Nueve perfectos desconocidos (Suma, 2021), escrita tras el éxito descomunal de su predecesora, es entre otras cosas un ejercicio de catarsis literaria para Moriarty, que elige aquí contar un misterio de Agatha Christie sin detective, con la obsesión por ser la mejor versión de uno mismo como arma homicida y una novelista romántica rechazada como lazarillo del lector.
«Quería escribir sobre el papel de la suerte, cómo transforma nuestras vidas. Hay a quien le toca la lotería y hay quien sufre el suicidio de un hijo», explicaba Moriarty al diario El Mundo sobre la génesis de la novela, publicada en inglés en 2018. Ese destino es precisamente lo que lleva hacia el balneario Tranquillum House a dos de las parejas que componen ese universo de nueve extraños, reunidos ante la propuesta de una transformación total de cuerpo y mente en apenas diez días. Entre los cinco pacientes solitarios se encuentra un jugador retirado de fútbol australiano, una madre de cuatro hijas pequeñas, un abogado especialista en divorcios y Frances, quien huye al spa escapando de una estafa de internet, de una reseña asesina (en un rapto de sinceridad, confiesa que sentía debilidad por los adjetivos y los adverbios: «Los esparcía por sus novelas como quien lanza cojines sobre la cama») y especialmente del rechazo editorial del manuscrito de su novela número 19, que la lleva a replantearse seriamente la vocación surgida con la célebre revelación al lector de —cuándo no— Jane Eyre.
Nueve perfectos desconocidos, escrita tras el éxito descomunal de Pequeñas mentiras, es un ejercicio de catarsis literaria para Moriarty, que elige contar un misterio de Agatha Christie sin detective, con la obsesión por ser la mejor versión de uno mismo como arma homicida y una novelista romántica rechazada como lazarillo del lector.
No es difícil leer un divertido ajuste de cuentas de Moriarty en las múltiples escenas en las que los autores serios «esnobean» a Frances en distintas vernissages y entregas de premios, quien (acaso el peor pecado de todos) es acusada de no incluir escenas de sexo suficientemente tórridas en sus romances y así desilusionar hasta a sus incondicionales fanáticos o en las observaciones de la escritora ante la misoginia de quien cree su par masculino, un autor de thrillers a quien trata de perdonar por «sus generosas descripciones de hermosos cadáveres».
Como dar la vuelta a una piedra lisa para encontrar una colonia de gusanos, los clientes se ponen en manos de la dueña del spa, la enigmática Masha, que entrega lo que ofrece, aunque no del modo recatado que sus clientes pretenden. Nueve perfectos desconocidos es también un plano de la ínfima distancia que puede separar la transformación ofrecida de la catarsis encontrada.
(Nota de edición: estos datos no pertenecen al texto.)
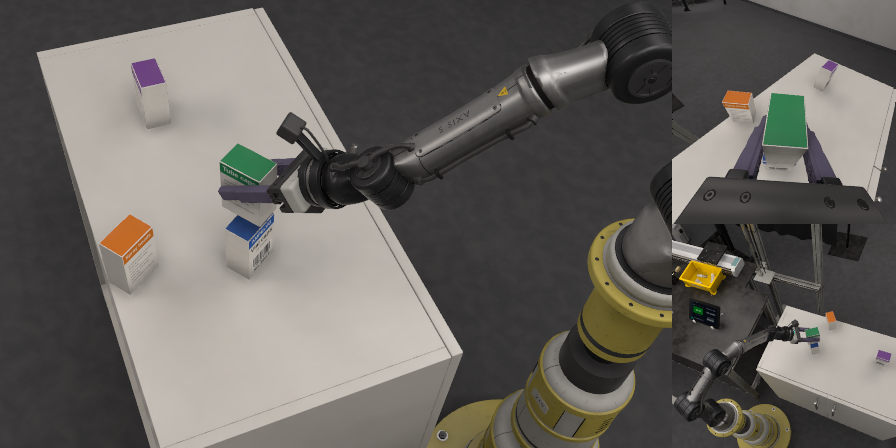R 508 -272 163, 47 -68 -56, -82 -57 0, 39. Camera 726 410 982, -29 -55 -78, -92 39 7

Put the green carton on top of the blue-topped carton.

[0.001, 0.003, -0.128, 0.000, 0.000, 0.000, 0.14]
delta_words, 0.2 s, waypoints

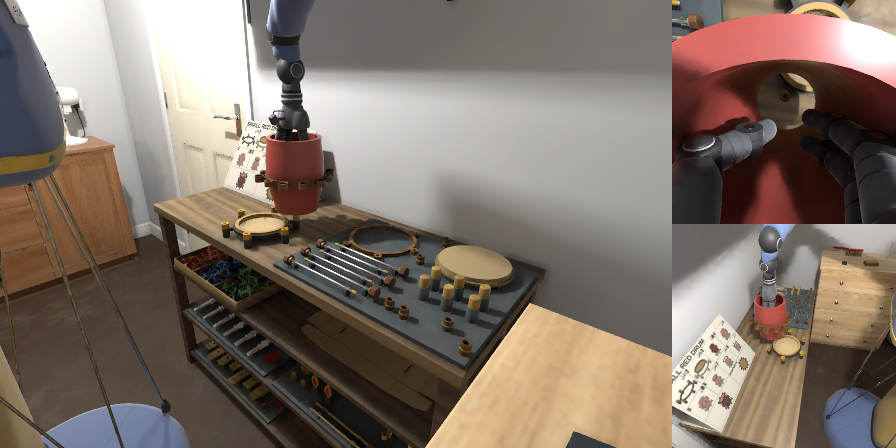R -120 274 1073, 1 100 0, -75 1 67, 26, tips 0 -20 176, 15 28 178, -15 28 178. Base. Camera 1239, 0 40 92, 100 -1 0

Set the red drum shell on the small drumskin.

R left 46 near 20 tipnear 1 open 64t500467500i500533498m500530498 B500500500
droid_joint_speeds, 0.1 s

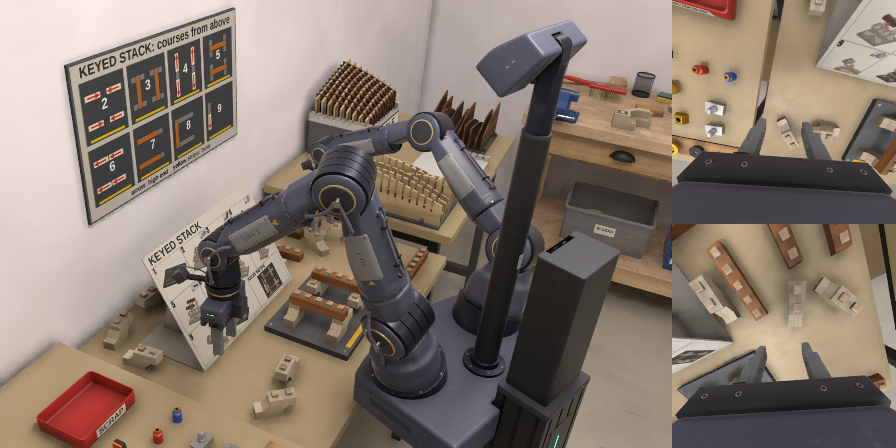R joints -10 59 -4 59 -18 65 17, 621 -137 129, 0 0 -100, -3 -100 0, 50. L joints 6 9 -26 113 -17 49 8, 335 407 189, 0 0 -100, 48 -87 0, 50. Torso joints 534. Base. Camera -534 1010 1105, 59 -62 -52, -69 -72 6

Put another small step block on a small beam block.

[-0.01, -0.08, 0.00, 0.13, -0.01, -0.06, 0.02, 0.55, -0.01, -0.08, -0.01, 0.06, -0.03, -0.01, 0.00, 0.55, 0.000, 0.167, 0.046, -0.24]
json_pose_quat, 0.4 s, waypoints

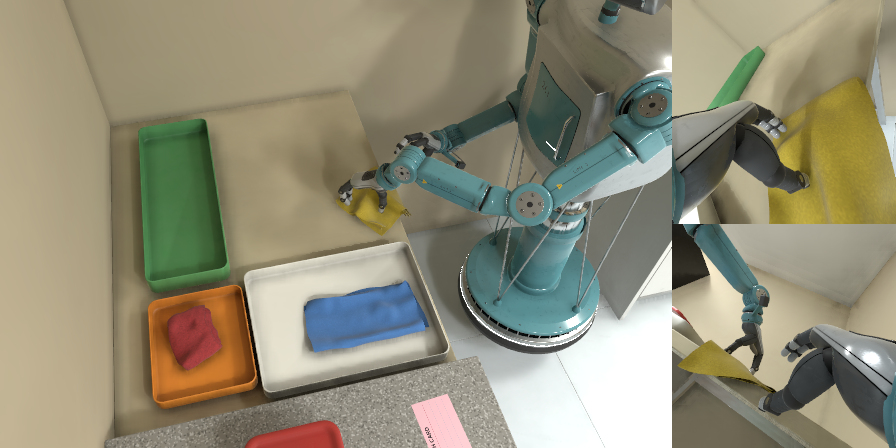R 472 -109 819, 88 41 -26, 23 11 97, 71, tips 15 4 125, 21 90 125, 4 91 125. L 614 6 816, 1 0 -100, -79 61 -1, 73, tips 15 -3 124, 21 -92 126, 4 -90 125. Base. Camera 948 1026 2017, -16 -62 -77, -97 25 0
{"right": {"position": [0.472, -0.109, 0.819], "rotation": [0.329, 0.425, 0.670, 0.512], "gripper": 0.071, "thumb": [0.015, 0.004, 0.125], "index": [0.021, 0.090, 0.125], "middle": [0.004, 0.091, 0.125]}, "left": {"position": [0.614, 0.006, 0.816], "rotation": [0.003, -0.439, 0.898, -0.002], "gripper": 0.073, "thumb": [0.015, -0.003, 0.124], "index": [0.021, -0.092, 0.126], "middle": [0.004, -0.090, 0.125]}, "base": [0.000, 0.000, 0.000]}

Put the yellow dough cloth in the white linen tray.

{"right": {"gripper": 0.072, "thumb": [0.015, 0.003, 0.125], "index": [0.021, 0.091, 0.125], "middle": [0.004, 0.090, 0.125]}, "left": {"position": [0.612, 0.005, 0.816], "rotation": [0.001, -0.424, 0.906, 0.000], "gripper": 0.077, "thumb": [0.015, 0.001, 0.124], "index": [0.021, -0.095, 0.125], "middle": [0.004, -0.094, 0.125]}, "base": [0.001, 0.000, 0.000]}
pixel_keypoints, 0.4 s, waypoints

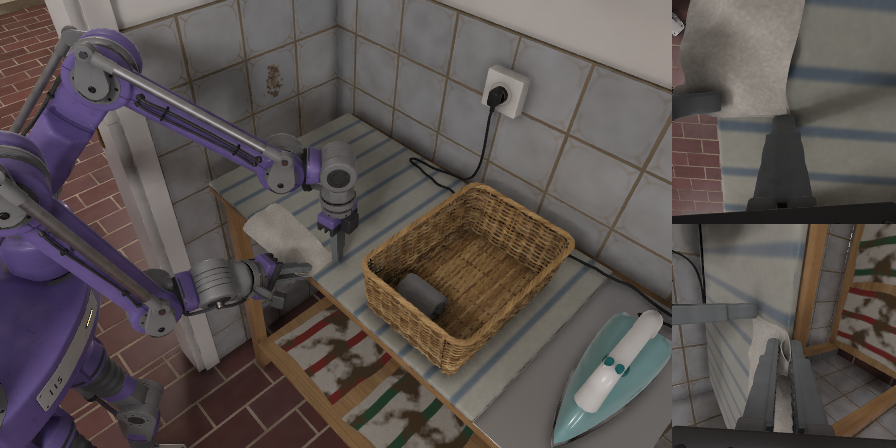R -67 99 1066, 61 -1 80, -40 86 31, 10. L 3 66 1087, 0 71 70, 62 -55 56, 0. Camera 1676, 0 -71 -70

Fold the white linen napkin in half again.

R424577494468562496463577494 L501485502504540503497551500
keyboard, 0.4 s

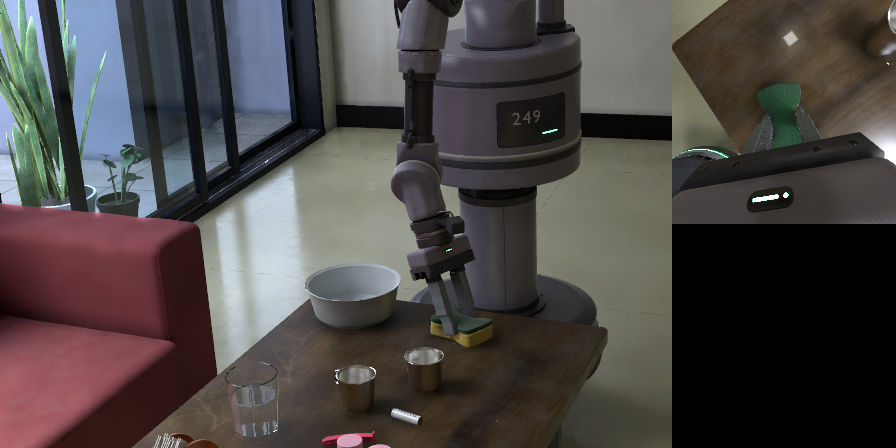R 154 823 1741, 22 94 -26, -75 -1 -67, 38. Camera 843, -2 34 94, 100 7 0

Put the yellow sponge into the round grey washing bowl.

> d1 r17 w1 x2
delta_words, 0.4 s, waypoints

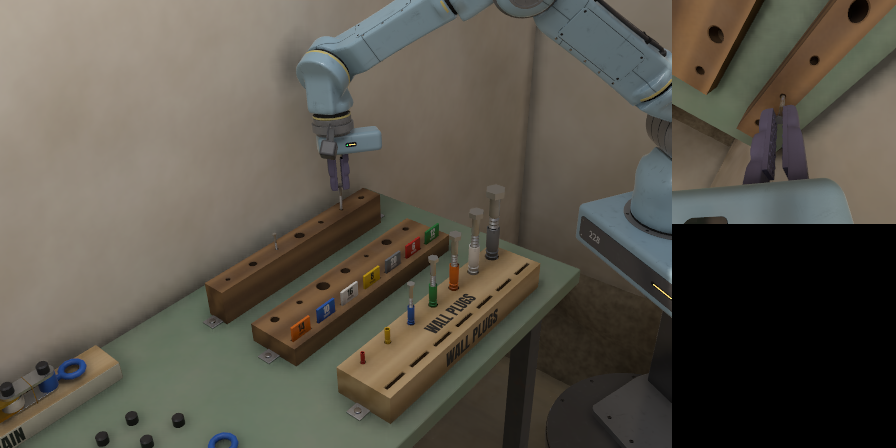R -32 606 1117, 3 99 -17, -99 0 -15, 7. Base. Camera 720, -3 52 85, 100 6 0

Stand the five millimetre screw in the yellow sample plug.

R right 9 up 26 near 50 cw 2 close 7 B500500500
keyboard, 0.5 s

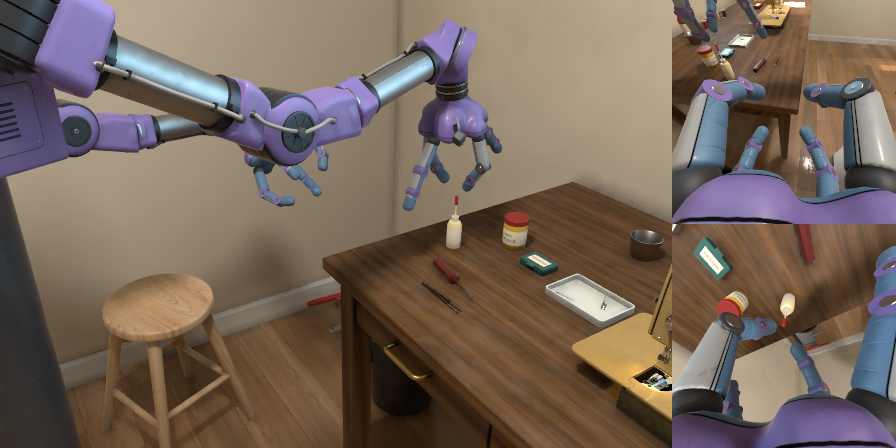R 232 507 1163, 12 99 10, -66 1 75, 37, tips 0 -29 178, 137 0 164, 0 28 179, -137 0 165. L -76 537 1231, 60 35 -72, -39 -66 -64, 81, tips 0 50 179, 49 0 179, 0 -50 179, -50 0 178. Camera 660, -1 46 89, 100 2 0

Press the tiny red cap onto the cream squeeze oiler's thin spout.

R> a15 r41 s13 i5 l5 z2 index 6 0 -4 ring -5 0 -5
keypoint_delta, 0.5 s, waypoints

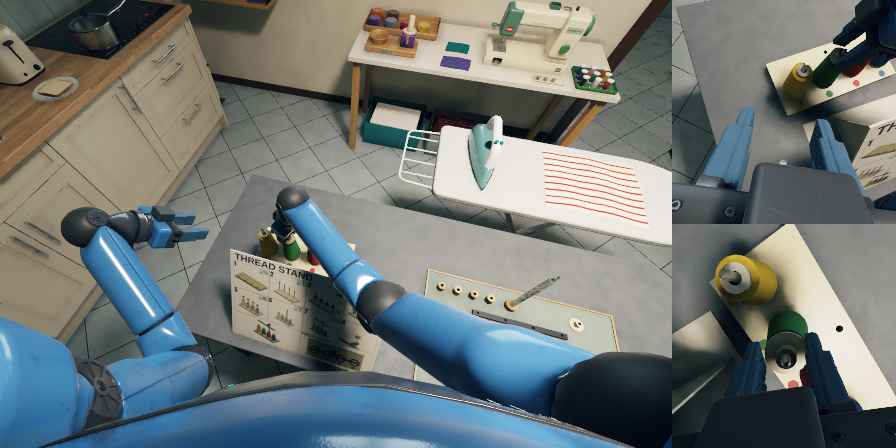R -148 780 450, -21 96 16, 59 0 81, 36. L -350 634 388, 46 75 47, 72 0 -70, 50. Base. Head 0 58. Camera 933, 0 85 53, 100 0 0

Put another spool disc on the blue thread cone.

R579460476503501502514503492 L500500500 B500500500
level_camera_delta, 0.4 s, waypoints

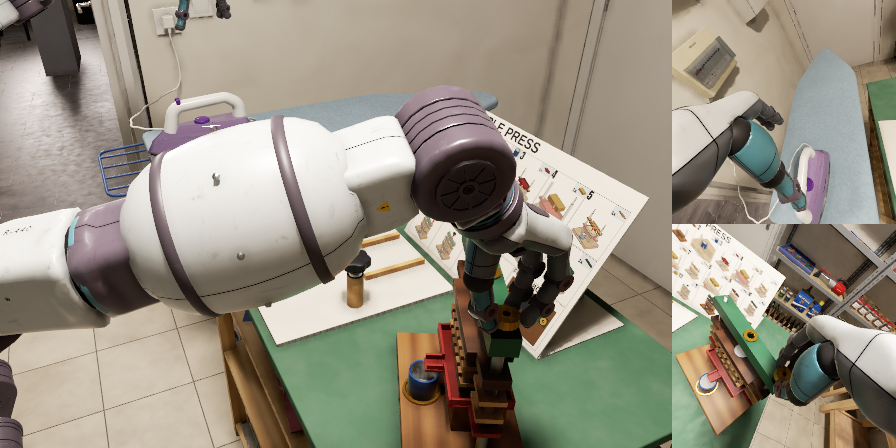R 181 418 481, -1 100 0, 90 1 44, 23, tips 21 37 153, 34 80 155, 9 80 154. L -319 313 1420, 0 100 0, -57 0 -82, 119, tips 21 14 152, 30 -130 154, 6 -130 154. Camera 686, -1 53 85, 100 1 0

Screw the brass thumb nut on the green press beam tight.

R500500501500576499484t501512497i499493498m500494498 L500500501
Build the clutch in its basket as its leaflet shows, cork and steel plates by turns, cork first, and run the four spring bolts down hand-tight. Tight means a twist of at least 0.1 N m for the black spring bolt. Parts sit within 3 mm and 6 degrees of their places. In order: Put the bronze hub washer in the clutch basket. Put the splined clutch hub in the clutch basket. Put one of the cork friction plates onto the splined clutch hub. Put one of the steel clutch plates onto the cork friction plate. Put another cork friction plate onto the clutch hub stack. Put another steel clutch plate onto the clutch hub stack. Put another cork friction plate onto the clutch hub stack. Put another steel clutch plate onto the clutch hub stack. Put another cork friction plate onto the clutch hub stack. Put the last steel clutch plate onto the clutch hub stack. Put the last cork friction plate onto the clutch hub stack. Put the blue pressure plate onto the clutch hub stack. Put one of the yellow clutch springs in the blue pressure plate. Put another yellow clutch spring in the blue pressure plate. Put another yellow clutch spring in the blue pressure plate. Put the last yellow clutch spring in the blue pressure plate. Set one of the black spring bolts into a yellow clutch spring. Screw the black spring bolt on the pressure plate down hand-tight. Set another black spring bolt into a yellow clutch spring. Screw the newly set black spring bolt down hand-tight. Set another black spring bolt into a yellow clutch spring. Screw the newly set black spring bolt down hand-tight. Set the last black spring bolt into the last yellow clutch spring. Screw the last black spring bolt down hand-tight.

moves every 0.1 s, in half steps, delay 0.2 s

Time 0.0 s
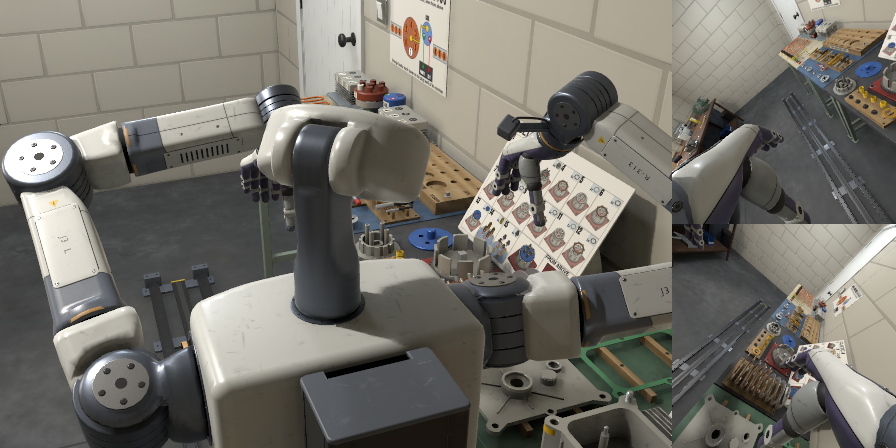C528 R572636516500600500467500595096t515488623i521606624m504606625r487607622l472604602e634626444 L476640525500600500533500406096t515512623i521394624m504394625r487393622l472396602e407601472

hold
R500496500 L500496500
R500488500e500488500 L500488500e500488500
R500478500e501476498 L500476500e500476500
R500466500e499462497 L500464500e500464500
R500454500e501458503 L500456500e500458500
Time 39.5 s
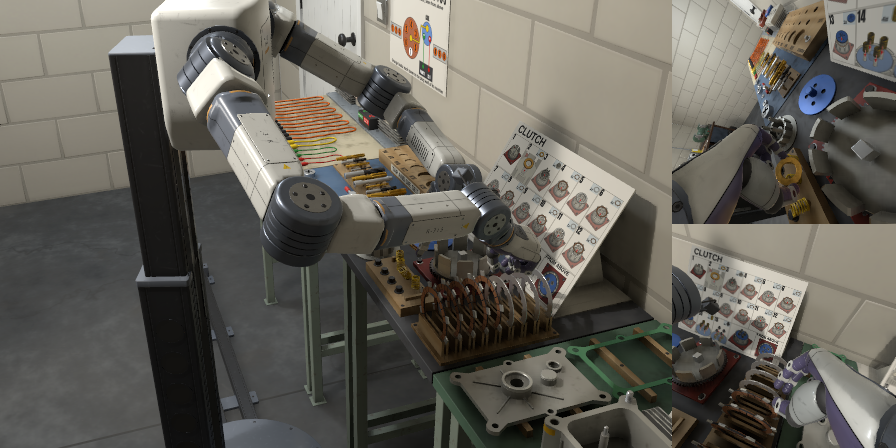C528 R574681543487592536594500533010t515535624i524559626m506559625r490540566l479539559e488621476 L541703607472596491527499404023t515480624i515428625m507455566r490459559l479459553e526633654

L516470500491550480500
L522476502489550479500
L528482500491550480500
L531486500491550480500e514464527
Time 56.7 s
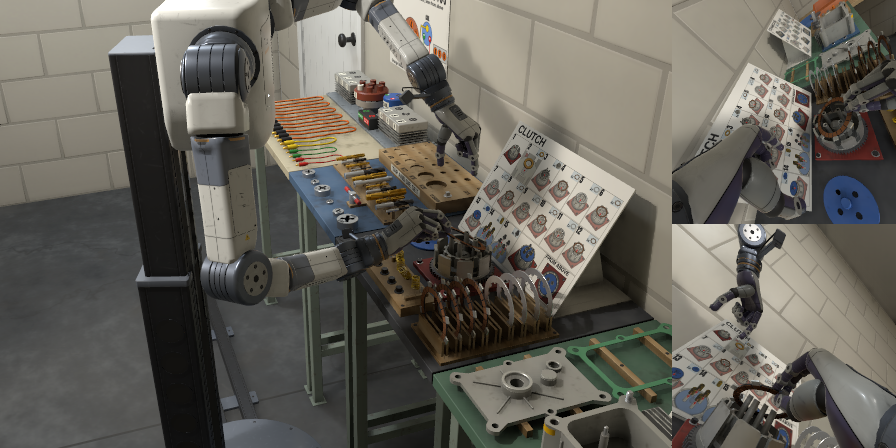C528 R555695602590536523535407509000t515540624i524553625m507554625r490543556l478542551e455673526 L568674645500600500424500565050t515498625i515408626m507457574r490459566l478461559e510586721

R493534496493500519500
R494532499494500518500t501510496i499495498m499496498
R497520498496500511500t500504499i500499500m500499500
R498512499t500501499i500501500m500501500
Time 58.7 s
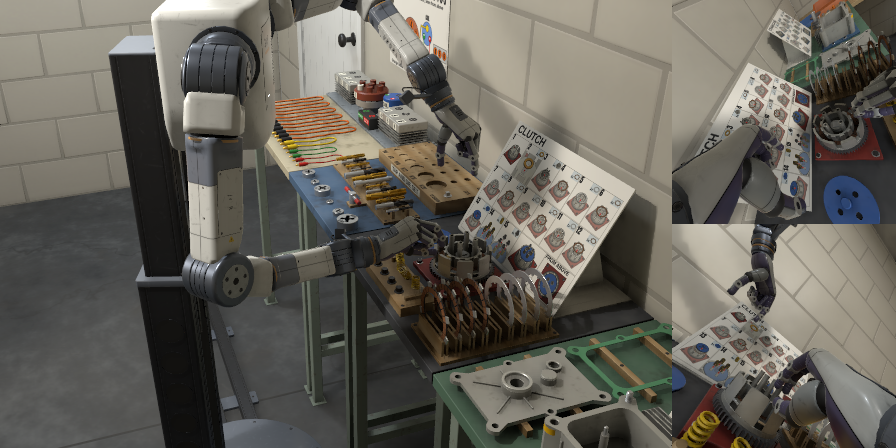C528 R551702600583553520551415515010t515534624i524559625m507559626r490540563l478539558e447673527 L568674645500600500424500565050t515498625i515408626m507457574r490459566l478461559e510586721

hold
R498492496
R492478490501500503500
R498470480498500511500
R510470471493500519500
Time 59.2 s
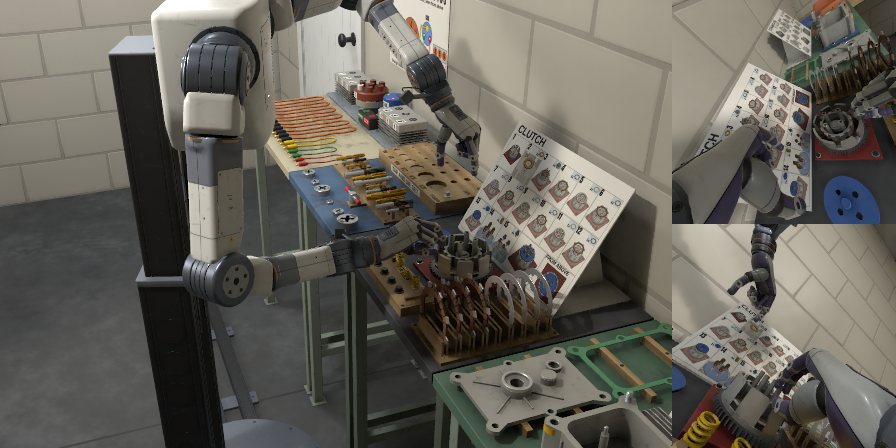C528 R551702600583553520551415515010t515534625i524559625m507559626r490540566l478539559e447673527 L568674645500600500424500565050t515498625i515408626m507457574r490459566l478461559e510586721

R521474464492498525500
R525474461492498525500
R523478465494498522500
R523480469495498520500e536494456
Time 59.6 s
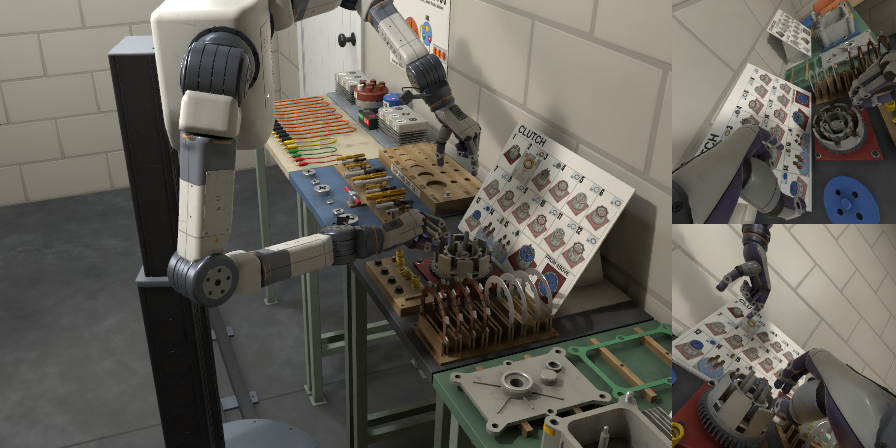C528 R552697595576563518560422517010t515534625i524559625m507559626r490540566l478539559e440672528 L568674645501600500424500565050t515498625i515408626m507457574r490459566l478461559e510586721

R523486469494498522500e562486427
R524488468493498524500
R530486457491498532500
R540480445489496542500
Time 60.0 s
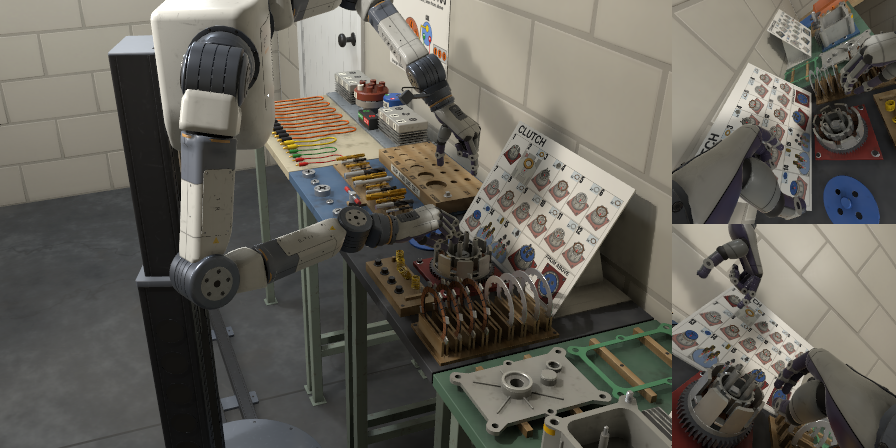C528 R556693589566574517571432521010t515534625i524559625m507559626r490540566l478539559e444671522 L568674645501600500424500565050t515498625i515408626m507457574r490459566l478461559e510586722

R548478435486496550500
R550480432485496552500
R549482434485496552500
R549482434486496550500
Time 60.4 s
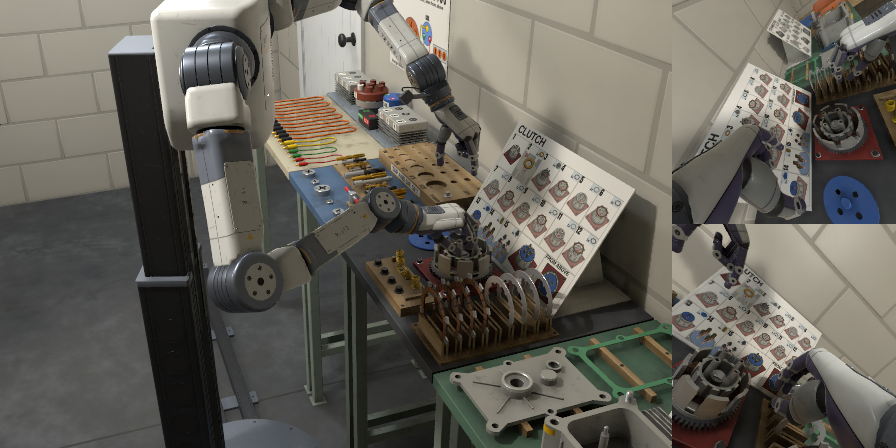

La identidad de Masha fue también cuestión de suerte (la posibilidad de nombrar al personaje fue ofrecida como premio en una subasta benéfica, ganada por Maria Dmitrichenko), pero es imposible no pensar que el sinuoso magnetismo y ánimo mesiánico de la dueña de Tranquillum House no fuera concebido específicamente para Nicole Kidman, quien la interpretará en la adaptación televisiva de la novela, que se estrenará este mismo año. Los derechos de Un domingo como otro cualquiera, la cuarta novela de Moriarty —ambientada en una barbacoa memorable para sus participantes— siguen en poder del dúo Kidman/Witherspoon, quienes parecen decididas a convertir a la escritora en un subgénero televisivo.
* Dolores Graña es editora jefe de Espectáculos del diario La Nación.